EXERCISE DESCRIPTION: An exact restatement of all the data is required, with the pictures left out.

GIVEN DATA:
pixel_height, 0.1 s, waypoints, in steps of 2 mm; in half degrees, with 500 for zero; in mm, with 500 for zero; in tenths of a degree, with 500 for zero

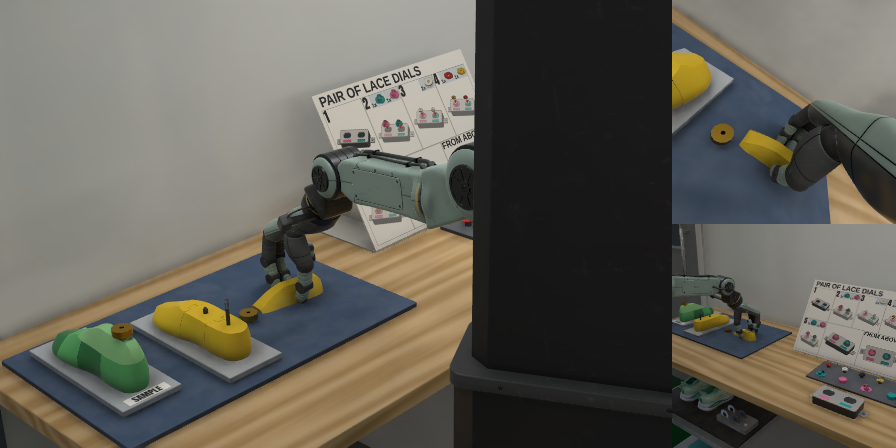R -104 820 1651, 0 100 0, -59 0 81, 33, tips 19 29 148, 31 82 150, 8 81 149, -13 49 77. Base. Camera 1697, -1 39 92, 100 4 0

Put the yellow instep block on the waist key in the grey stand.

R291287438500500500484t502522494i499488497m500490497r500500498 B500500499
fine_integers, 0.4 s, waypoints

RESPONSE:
pixel_height, 0.1 s, waypoints, in steps of 2 mm; in half degrees, with 500 for zero; in mm, with 500 for zero; in tenths of a degree, with 500 for zero

R -104 820 1651, 0 100 0, -59 0 81, 33, tips 19 29 148, 31 82 150, 8 81 149, -13 49 77. Base. Camera 1697, -1 39 92, 100 4 0

Put the yellow instep block on the waist key in the grey stand.

R291287438500500500484t502522494i499488497m500490497r500500498 B500500499
fine_integers, 0.4 s, waypoints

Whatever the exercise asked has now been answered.